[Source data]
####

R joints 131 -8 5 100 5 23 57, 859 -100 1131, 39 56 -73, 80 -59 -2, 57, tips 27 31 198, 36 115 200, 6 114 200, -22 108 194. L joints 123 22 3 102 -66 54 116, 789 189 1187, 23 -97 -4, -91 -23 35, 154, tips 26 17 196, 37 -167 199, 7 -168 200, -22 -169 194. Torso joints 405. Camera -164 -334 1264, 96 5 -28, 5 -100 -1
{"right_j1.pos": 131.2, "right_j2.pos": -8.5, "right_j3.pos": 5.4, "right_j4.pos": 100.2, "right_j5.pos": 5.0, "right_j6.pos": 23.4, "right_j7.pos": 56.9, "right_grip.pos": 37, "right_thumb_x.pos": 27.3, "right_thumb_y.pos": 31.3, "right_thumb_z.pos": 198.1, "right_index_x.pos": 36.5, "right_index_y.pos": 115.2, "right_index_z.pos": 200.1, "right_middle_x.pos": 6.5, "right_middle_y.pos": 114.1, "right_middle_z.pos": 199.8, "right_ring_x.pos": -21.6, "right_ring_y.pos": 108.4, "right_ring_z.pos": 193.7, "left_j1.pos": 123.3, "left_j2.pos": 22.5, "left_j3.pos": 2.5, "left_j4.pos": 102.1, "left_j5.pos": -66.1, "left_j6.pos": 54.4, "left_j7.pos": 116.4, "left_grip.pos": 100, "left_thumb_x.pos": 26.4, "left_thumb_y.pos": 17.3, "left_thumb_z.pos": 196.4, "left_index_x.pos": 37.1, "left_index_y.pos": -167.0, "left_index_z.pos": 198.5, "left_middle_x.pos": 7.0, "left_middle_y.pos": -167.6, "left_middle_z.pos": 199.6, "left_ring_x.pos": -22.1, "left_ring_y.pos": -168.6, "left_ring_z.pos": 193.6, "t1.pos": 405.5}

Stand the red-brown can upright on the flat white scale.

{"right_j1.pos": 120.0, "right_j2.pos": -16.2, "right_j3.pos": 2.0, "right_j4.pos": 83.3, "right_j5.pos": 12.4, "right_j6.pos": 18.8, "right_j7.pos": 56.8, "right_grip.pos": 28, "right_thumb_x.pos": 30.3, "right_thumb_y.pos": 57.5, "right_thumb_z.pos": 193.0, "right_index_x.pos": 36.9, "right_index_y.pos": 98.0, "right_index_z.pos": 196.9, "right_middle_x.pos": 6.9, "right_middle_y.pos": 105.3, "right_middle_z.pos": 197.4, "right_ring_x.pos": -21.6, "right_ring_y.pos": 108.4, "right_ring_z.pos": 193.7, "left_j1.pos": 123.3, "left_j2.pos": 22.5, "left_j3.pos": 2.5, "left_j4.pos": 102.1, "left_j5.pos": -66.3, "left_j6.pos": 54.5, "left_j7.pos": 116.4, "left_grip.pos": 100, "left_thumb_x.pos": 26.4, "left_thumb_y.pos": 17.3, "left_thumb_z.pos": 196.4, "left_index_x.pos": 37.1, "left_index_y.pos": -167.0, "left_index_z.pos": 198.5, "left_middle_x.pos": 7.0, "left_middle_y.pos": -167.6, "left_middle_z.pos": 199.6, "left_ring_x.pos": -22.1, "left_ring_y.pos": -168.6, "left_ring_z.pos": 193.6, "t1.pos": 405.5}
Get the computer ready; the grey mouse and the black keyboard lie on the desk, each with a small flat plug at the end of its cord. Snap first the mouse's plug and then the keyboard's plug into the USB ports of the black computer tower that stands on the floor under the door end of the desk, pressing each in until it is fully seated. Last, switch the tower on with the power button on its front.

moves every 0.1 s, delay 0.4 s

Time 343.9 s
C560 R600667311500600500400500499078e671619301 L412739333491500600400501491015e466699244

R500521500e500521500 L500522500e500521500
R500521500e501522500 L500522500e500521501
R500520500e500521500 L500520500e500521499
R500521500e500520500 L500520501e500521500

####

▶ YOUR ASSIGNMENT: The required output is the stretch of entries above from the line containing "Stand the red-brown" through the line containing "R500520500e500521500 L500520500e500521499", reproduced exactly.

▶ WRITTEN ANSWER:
Stand the red-brown can upright on the flat white scale.

{"right_j1.pos": 120.0, "right_j2.pos": -16.2, "right_j3.pos": 2.0, "right_j4.pos": 83.3, "right_j5.pos": 12.4, "right_j6.pos": 18.8, "right_j7.pos": 56.8, "right_grip.pos": 28, "right_thumb_x.pos": 30.3, "right_thumb_y.pos": 57.5, "right_thumb_z.pos": 193.0, "right_index_x.pos": 36.9, "right_index_y.pos": 98.0, "right_index_z.pos": 196.9, "right_middle_x.pos": 6.9, "right_middle_y.pos": 105.3, "right_middle_z.pos": 197.4, "right_ring_x.pos": -21.6, "right_ring_y.pos": 108.4, "right_ring_z.pos": 193.7, "left_j1.pos": 123.3, "left_j2.pos": 22.5, "left_j3.pos": 2.5, "left_j4.pos": 102.1, "left_j5.pos": -66.3, "left_j6.pos": 54.5, "left_j7.pos": 116.4, "left_grip.pos": 100, "left_thumb_x.pos": 26.4, "left_thumb_y.pos": 17.3, "left_thumb_z.pos": 196.4, "left_index_x.pos": 37.1, "left_index_y.pos": -167.0, "left_index_z.pos": 198.5, "left_middle_x.pos": 7.0, "left_middle_y.pos": -167.6, "left_middle_z.pos": 199.6, "left_ring_x.pos": -22.1, "left_ring_y.pos": -168.6, "left_ring_z.pos": 193.6, "t1.pos": 405.5}
Get the computer ready; the grey mouse and the black keyboard lie on the desk, each with a small flat plug at the end of its cord. Snap first the mouse's plug and then the keyboard's plug into the USB ports of the black computer tower that stands on the floor under the door end of the desk, pressing each in until it is fully seated. Last, switch the tower on with the power button on its front.

moves every 0.1 s, delay 0.4 s

Time 343.9 s
C560 R600667311500600500400500499078e671619301 L412739333491500600400501491015e466699244

R500521500e500521500 L500522500e500521500
R500521500e501522500 L500522500e500521501
R500520500e500521500 L500520500e500521499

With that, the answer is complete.